Wisenten doen dingen die andere dieren niet kunnen. Een heel landschap veranderen, bijvoorbeeld
Caspar Janssen gaat wekelijks op zoek naar een dier in zijn habitat. Wat typeert het dier? En waarom doet het juist nu van zich spreken?
Zes wisenten staren ons aan, op een paar honderd meter afstand. Een minikudde van het grootste landzoogdier op het Europese continent. Zomaar op de Veluwe, in een doorgaans voor publiek afgesloten deelgebied. Een uit de kluiten gewassen stier met een ‘kam’ op de rug, vier koeien en een jong stiertje. De twee volwassen koeien zijn drachtig. De wisenten hebben best een groot leefgebied, tegen de 400 hectare, maar dat hebben ze ook nodig, zegt ecoloog Judith Slagt.
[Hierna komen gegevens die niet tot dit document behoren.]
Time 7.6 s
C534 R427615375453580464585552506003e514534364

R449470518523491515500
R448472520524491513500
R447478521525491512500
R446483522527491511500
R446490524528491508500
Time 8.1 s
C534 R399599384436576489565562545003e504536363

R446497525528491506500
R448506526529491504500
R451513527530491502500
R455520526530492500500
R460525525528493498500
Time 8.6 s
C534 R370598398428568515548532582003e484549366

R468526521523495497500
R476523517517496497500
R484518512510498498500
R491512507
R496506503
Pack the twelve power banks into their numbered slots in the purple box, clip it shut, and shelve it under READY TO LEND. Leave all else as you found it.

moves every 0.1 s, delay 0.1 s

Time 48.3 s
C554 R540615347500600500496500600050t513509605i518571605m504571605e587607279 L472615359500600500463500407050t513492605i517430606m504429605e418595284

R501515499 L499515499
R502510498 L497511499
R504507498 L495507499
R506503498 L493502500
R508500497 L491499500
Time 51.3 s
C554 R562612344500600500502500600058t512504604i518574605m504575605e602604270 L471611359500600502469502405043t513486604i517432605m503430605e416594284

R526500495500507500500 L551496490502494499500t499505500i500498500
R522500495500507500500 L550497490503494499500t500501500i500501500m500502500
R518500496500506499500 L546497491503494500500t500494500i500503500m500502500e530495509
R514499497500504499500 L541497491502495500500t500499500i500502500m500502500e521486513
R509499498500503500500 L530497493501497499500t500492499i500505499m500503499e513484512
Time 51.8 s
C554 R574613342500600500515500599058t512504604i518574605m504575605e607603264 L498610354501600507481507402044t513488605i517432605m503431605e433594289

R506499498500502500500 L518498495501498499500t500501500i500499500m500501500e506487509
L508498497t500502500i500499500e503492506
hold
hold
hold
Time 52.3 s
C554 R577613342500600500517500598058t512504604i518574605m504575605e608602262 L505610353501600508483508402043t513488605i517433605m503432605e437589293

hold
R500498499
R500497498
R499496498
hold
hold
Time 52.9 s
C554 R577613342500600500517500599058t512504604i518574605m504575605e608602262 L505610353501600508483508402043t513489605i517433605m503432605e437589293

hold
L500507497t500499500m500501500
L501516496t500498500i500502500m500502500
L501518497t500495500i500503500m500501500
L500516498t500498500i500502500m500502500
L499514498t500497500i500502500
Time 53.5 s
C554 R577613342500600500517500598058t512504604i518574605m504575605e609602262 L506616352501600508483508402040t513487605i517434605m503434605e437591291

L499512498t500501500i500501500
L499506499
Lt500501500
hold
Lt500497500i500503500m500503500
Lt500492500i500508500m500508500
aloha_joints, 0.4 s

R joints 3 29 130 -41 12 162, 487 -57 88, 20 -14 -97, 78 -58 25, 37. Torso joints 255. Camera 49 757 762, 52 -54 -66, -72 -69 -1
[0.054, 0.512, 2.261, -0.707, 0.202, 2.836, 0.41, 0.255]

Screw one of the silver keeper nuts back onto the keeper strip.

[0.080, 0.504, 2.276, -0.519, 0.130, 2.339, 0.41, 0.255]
Slagt bestudeert het gedrag van de wisenten, wat ze eten, waar ze zich het liefst ophouden en wat hun invloed is op ‘het systeem’. Slagt: ‘Ze doen dingen die andere dieren niet kunnen. Ze kunnen een heel landschap beïnvloeden.’
Dat zien we. Deze voormalige wildweide, waar voedsel voor de dieren in het gebied werd verbouwd, is in zeven jaar tijd flink veranderd. De vegetatie is gevarieerder geworden en het terrein onregelmatiger. Want de wisenten nemen zandbaden, ze maken ‘stierenkuilen’ en ‘rolplekken’, door het wroeten ontstaan steilwandjes, ze verspreiden zaden, waar ze poepen blijft het bultig en kiemen plantjes. Judith Slagt: ‘En ze poepen door het hele systeem heen, niet alleen hier.’ We bestuderen een enorme drol. ‘Kijk, er kiemen al plantjes.’ En overal vliegen, kevers en andere insecten. Het is geen toeval dat er honderden spreeuwen om ons heen kwetteren: hier is voedsel.
Vijf kuddes in Nederland
De wisent, of de Europese bizon, is een buitenbeentje in de Nederlandse natuur. Het imposante dier leefde hier lang geleden wel, maar de wisenten van nu zijn uitgezet. In 2007 voor het eerst in het Kraansvlak, in de duinen bij Zandvoort. Er zijn nu vijf vooral kleine kuddes, verspreid door het land. Vanwege de rol die ze spelen in het landschap, maar ook in het kader van een internationaal programma om de Europese bizon voor uitsterven te behoeden.
Oorspronkelijk kwam de wisent verspreid over Europa voor, maar rond 1930 was dat uitsterven bijna een feit door het cultiveren van leefgebieden, door jacht en stroperij. Met de laatste dieren werd een fokprogramma opgezet. De wisenten werden weer uitgezet in de landen waar ze oorspronkelijk voorkwamen, vooral in Polen, Rusland, de Kaukasus, de Oekraïne, maar ook in West-Europa. Inmiddels zijn er weer meer dan 7000 wisenten. Judith Slagt: ‘Een gezonde populatie zonder inteelt telt minimaal 150 dieren, bestaande uit verschillende kuddes. Er zijn nu wereldwijd weer acht van deze grote, in het wild levende populaties.’
Semi-wilde wisenten
De kuddes in het versnipperde Nederland kun je hoogstens semi-wild noemen. Slagt: ‘Normaal gesproken trekken stieren weg van de kudde. En zijn er andere stieren in het spel. Dat bootsen wij na. Om te voorkomen dat een stier zijn eigen dochter gaat dekken wordt hij na een paar jaar uit het gebied gehaald en elders ondergebracht. Hier komt dan ook een nieuwe stier.’